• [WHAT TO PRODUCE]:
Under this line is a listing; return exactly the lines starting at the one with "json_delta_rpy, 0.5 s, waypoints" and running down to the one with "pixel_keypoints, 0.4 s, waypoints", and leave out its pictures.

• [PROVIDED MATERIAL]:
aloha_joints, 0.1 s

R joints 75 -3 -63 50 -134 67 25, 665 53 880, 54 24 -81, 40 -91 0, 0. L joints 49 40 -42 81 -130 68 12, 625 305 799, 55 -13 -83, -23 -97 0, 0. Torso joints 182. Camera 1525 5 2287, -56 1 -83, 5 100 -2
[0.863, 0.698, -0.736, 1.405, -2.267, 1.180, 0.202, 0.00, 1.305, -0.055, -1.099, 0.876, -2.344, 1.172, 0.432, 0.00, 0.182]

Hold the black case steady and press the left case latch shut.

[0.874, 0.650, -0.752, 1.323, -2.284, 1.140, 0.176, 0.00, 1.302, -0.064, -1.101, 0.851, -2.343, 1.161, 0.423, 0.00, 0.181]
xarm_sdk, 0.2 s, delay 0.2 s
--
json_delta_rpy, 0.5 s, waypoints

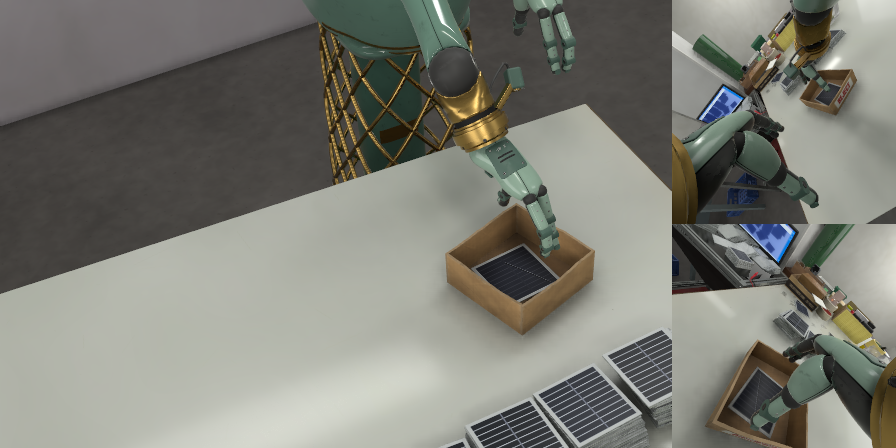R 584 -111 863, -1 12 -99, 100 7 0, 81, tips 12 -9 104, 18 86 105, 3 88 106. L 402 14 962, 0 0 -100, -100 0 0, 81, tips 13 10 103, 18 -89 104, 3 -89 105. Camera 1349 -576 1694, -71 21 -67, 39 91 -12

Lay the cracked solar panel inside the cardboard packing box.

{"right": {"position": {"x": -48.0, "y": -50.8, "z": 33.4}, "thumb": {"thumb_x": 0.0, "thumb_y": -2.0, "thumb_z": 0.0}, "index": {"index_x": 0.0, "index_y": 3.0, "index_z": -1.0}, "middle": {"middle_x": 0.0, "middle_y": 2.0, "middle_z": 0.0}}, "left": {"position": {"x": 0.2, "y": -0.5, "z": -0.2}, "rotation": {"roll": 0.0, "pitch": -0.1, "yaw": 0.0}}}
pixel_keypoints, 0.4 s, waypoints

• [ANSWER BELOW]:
json_delta_rpy, 0.5 s, waypoints

R 584 -111 863, -1 12 -99, 100 7 0, 81, tips 12 -9 104, 18 86 105, 3 88 106. L 402 14 962, 0 0 -100, -100 0 0, 81, tips 13 10 103, 18 -89 104, 3 -89 105. Camera 1349 -576 1694, -71 21 -67, 39 91 -12

Lay the cracked solar panel inside the cardboard packing box.

{"right": {"position": {"x": -48.0, "y": -50.8, "z": 33.4}, "thumb": {"thumb_x": 0.0, "thumb_y": -2.0, "thumb_z": 0.0}, "index": {"index_x": 0.0, "index_y": 3.0, "index_z": -1.0}, "middle": {"middle_x": 0.0, "middle_y": 2.0, "middle_z": 0.0}}, "left": {"position": {"x": 0.2, "y": -0.5, "z": -0.2}, "rotation": {"roll": 0.0, "pitch": -0.1, "yaw": 0.0}}}
pixel_keypoints, 0.4 s, waypoints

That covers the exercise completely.